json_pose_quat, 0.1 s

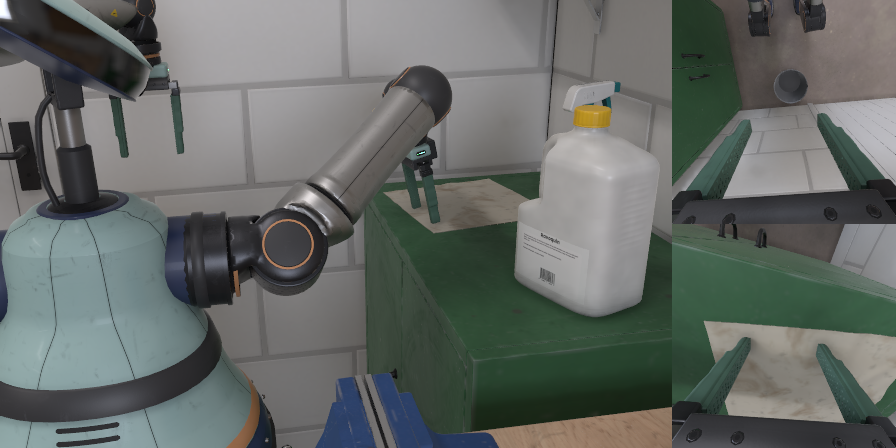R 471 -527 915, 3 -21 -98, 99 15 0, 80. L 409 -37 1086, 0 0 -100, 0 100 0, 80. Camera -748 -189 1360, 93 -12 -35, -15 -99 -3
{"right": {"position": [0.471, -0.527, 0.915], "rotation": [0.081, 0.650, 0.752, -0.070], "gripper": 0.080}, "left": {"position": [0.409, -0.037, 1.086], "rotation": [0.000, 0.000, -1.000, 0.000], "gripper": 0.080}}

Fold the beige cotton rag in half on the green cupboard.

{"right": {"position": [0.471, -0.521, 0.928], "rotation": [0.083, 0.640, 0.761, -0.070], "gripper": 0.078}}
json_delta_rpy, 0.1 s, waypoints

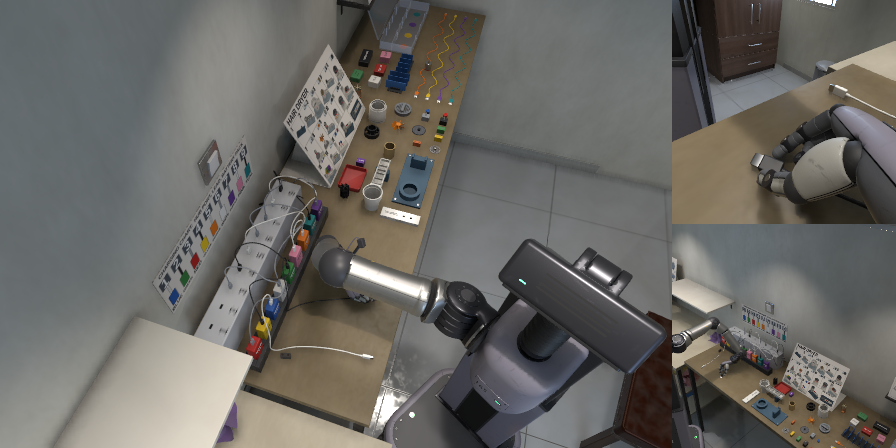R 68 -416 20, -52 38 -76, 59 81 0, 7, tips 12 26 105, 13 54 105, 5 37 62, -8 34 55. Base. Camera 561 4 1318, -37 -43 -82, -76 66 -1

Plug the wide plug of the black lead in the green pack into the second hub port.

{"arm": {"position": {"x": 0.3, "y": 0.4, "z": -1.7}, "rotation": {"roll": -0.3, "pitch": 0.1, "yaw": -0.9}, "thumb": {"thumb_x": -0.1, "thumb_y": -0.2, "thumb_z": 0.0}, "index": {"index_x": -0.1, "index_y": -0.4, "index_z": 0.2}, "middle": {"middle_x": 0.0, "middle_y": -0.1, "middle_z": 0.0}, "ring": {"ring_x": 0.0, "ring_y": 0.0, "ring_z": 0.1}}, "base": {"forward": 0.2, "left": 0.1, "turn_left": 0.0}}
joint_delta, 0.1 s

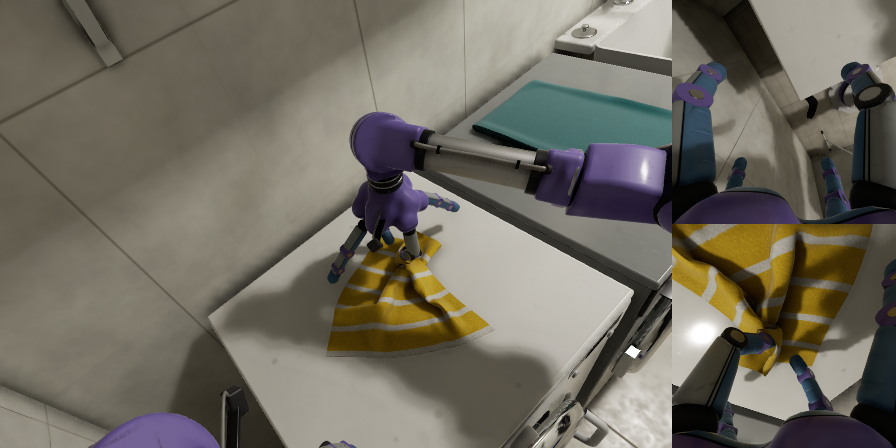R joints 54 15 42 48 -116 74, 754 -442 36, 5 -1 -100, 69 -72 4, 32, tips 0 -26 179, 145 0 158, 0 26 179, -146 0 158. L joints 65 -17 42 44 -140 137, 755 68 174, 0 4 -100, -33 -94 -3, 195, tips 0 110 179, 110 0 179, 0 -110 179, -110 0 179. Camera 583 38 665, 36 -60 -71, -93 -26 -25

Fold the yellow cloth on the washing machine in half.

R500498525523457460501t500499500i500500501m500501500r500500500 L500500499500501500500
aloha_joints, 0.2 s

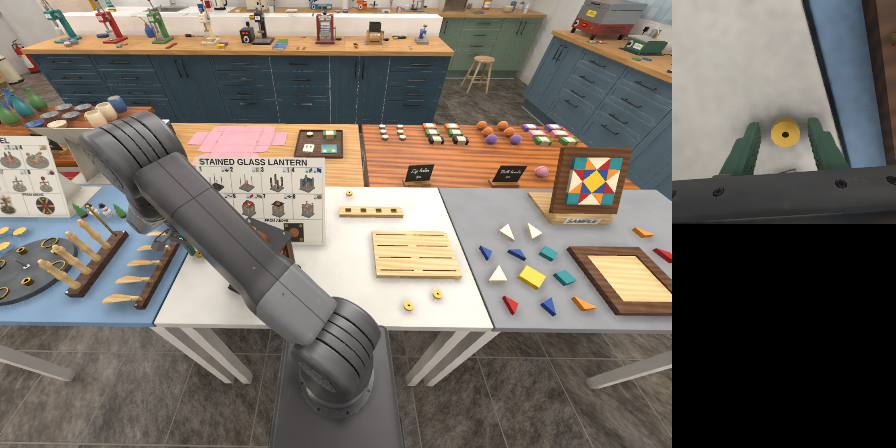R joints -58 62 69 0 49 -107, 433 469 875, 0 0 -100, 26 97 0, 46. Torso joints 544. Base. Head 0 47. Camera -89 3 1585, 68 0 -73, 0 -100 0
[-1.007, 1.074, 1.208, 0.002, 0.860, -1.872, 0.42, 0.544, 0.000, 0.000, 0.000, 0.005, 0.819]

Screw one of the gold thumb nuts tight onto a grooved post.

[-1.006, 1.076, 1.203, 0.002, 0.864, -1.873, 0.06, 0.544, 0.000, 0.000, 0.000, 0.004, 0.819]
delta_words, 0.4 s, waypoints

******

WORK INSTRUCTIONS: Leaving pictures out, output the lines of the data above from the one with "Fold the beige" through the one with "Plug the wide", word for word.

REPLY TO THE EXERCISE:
Fold the beige cotton rag in half on the green cupboard.

{"right": {"position": [0.471, -0.521, 0.928], "rotation": [0.083, 0.640, 0.761, -0.070], "gripper": 0.078}}
json_delta_rpy, 0.1 s, waypoints

R 68 -416 20, -52 38 -76, 59 81 0, 7, tips 12 26 105, 13 54 105, 5 37 62, -8 34 55. Base. Camera 561 4 1318, -37 -43 -82, -76 66 -1

Plug the wide plug of the black lead in the green pack into the second hub port.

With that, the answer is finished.